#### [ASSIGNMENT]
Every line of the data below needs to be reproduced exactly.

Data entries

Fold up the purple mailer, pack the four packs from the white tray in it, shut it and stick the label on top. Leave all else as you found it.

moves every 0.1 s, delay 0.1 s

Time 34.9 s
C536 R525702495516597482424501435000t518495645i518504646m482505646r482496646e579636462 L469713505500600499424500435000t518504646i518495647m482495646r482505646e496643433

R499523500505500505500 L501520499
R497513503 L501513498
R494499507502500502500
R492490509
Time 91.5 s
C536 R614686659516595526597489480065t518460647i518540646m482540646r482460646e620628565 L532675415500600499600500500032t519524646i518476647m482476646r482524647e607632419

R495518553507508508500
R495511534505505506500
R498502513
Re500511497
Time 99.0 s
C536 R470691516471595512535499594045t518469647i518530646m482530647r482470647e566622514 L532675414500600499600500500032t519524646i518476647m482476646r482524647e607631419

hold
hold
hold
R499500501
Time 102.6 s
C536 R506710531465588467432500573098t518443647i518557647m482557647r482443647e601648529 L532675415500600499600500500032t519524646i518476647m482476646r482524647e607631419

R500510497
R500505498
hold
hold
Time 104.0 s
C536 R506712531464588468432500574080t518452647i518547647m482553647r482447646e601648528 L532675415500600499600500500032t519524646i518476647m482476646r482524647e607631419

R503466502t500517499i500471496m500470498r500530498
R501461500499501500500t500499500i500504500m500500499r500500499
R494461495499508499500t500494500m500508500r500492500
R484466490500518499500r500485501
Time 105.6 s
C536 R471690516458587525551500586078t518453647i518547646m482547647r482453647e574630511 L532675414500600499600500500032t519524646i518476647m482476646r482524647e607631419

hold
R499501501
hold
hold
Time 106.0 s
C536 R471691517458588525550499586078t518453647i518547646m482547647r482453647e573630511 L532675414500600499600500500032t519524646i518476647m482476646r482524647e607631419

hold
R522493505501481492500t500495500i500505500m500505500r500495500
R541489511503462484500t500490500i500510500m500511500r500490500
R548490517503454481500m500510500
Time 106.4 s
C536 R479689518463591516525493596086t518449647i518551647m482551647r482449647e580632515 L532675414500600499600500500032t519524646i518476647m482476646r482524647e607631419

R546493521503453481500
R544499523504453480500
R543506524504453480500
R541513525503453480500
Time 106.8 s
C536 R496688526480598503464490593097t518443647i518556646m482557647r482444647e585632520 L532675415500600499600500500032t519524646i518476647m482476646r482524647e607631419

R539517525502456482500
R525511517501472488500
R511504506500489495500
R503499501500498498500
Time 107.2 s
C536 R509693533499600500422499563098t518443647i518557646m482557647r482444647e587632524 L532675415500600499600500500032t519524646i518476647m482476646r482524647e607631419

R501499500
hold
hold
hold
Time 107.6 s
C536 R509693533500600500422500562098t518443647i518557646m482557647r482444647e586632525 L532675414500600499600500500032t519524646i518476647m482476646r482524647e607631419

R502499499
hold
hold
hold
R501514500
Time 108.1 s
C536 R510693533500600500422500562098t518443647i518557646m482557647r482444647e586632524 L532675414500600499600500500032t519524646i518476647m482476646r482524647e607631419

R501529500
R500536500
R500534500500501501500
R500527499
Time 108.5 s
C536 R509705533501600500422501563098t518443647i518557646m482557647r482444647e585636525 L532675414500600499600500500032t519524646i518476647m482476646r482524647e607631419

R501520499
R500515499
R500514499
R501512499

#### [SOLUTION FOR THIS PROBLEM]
Fold up the purple mailer, pack the four packs from the white tray in it, shut it and stick the label on top. Leave all else as you found it.

moves every 0.1 s, delay 0.1 s

Time 34.9 s
C536 R525702495516597482424501435000t518495645i518504646m482505646r482496646e579636462 L469713505500600499424500435000t518504646i518495647m482495646r482505646e496643433

R499523500505500505500 L501520499
R497513503 L501513498
R494499507502500502500
R492490509
Time 91.5 s
C536 R614686659516595526597489480065t518460647i518540646m482540646r482460646e620628565 L532675415500600499600500500032t519524646i518476647m482476646r482524647e607632419

R495518553507508508500
R495511534505505506500
R498502513
Re500511497
Time 99.0 s
C536 R470691516471595512535499594045t518469647i518530646m482530647r482470647e566622514 L532675414500600499600500500032t519524646i518476647m482476646r482524647e607631419

hold
hold
hold
R499500501
Time 102.6 s
C536 R506710531465588467432500573098t518443647i518557647m482557647r482443647e601648529 L532675415500600499600500500032t519524646i518476647m482476646r482524647e607631419

R500510497
R500505498
hold
hold
Time 104.0 s
C536 R506712531464588468432500574080t518452647i518547647m482553647r482447646e601648528 L532675415500600499600500500032t519524646i518476647m482476646r482524647e607631419

R503466502t500517499i500471496m500470498r500530498
R501461500499501500500t500499500i500504500m500500499r500500499
R494461495499508499500t500494500m500508500r500492500
R484466490500518499500r500485501
Time 105.6 s
C536 R471690516458587525551500586078t518453647i518547646m482547647r482453647e574630511 L532675414500600499600500500032t519524646i518476647m482476646r482524647e607631419

hold
R499501501
hold
hold
Time 106.0 s
C536 R471691517458588525550499586078t518453647i518547646m482547647r482453647e573630511 L532675414500600499600500500032t519524646i518476647m482476646r482524647e607631419

hold
R522493505501481492500t500495500i500505500m500505500r500495500
R541489511503462484500t500490500i500510500m500511500r500490500
R548490517503454481500m500510500
Time 106.4 s
C536 R479689518463591516525493596086t518449647i518551647m482551647r482449647e580632515 L532675414500600499600500500032t519524646i518476647m482476646r482524647e607631419

R546493521503453481500
R544499523504453480500
R543506524504453480500
R541513525503453480500
Time 106.8 s
C536 R496688526480598503464490593097t518443647i518556646m482557647r482444647e585632520 L532675415500600499600500500032t519524646i518476647m482476646r482524647e607631419

R539517525502456482500
R525511517501472488500
R511504506500489495500
R503499501500498498500
Time 107.2 s
C536 R509693533499600500422499563098t518443647i518557646m482557647r482444647e587632524 L532675415500600499600500500032t519524646i518476647m482476646r482524647e607631419

R501499500
hold
hold
hold
Time 107.6 s
C536 R509693533500600500422500562098t518443647i518557646m482557647r482444647e586632525 L532675414500600499600500500032t519524646i518476647m482476646r482524647e607631419

R502499499
hold
hold
hold
R501514500
Time 108.1 s
C536 R510693533500600500422500562098t518443647i518557646m482557647r482444647e586632524 L532675414500600499600500500032t519524646i518476647m482476646r482524647e607631419

R501529500
R500536500
R500534500500501501500
R500527499
Time 108.5 s
C536 R509705533501600500422501563098t518443647i518557646m482557647r482444647e585636525 L532675414500600499600500500032t519524646i518476647m482476646r482524647e607631419

R501520499
R500515499
R500514499
R501512499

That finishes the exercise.